I want to reconstruct the p1 and p2 with the following code:

data {
  int<lower=0> n_nn;
  int<lower=0> n_np;
  int<lower=0> n_pn;
  int<lower=0> n_pp;
}

parameters {
  real<lower=0, upper=1> pA;
  real<lower=0, upper=1> pB;
}

model {
  target+=bernoulli_lpmf(1| pA)*n_pn;
  target+=bernoulli_lpmf(1| pB)*n_np;
  target+=bernoulli_lpmf(1| pA * pB)*n_pp;
  target+=bernoulli_lpmf(1| (1-pA) + (1-pB) - (1-pA)*(1-pB))*n_nn;
}

The model compiles and runs, but the results make no sense. For instance, for data generated with pA=0.0952 and pB=pA

$n_nn
[1] 821

$n_pn
[1] 88

$n_np
[1] 84

$n_pp
[1] 7

I get 95%CI for pA: 0.41 … 0.99
and for pB: 0.09 … 0.26 !

Of course I’ve got wrong results, because it is a binomial distribution!

Here’s the correct model:

data {
  int<lower=0> n_nn;
  int<lower=0> n_np;
  int<lower=0> n_pn;
  int<lower=0> n_pp;
}

transformed data {
  int N = n_nn+n_np+n_pn+n_pp;
}

parameters {
  real<lower=0, upper=1> pA;
  real<lower=0, upper=1> pB;
}

model {
  target+=binomial_lpmf(n_pn| N, pA);
  target+=binomial_lpmf(n_np| N, pB);
  target+=binomial_lpmf(n_pp| N, pA * pB);
  target+=binomial_lpmf(n_nn| N, (1-pA) + (1-pB) - (1-pA)*(1-pB));
}

The “model” part now can be re-written in the more elegant form:

model {
  n_pn~binomial(N, pA);
  n_np~binomial(N, pB);
  n_pp~binomial(N, pA * pB);
  n_nn~binomial(N, (1-pA) + (1-pB) - (1-pA)*(1-pB));
}

Since the events A and B are independent, you can calculate n_A = n_pn + n_pp and n_B = n_np + n_pp and use:

model {
  n_A~binomial(N, pA);
  n_B~binomial(N, pB);
}

This is also wrong, but in the more subtle way. I am counting the same data twice. The correct answer is this:

data {
  int<lower=0> n_nn;
  int<lower=0> n_pn;
  int<lower=0> n_pp;
  int<lower=0> n_np;
}

transformed data {
  int nd[4];
  nd[1] = n_nn;
  nd[2] = n_pn;
  nd[3] = n_np;
  nd[4] = n_pp;
}

parameters {
  real<lower=0, upper=1> pA;
  real<lower=0, upper=1> pB;
}

transformed parameters {
  simplex[4] s;
  s[1] = (1-pA) * (1-pB);
  s[2] = pA * (1-pB);
  s[3] = pB * (1-pA);
  s[4] = pA * pB;
}

model {
  nd ~ multinomial(s);
}

@DouglasBoubert your answer is 100% correct, simple and beautiful. For my further work I need a form where I can put further constraints, since the model I work on has a third event, “T”, which manifests itself only with counts on n_pp. This is where this seems more useful.

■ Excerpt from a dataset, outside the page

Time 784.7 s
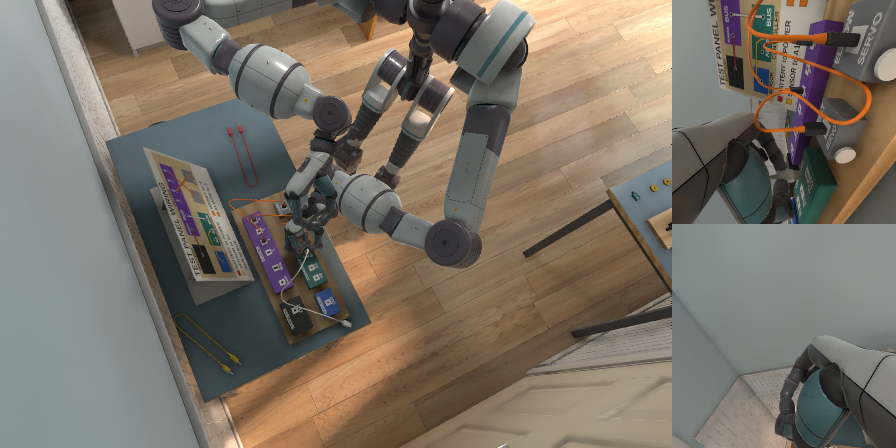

The original model was not that bad, after all! Here’s the working version of the same approach I did for the original model:

data {
  int<lower=0> n_nn;
  int<lower=0> n_pn;
  int<lower=0> n_pp;
  int<lower=0> n_np;
}

parameters {
  real<lower=0, upper=1> pA;
  real<lower=0, upper=1> pB;
  real<lower=0, upper=1> pT;
}

transformed parameters {
  simplex[4] s;
  s[1] = (1-pA) * (1-pB) * (1-pT);
  s[2] = pA * (1-pB)*(1-pT);
  s[3] = pB * (1-pA)*(1-pT);
  s[4] = pA * pB + pT - pA*pB*pT;
}

model {
  target+=bernoulli_lpmf(1|pA * (1-pB))*n_pn;
  target+=bernoulli_lpmf(1|pB * (1-pA))*n_np;
  target+=bernoulli_lpmf(1|pA * pB)*n_pp;
  target+=bernoulli_lpmf(1|(1-pA) * (1-pB))*n_nn;
}

I simply calculated the probabilities wrong!

So what we have now are three different ways of coding the same simple model. That would make a good entry tutorial for probabilistic programming!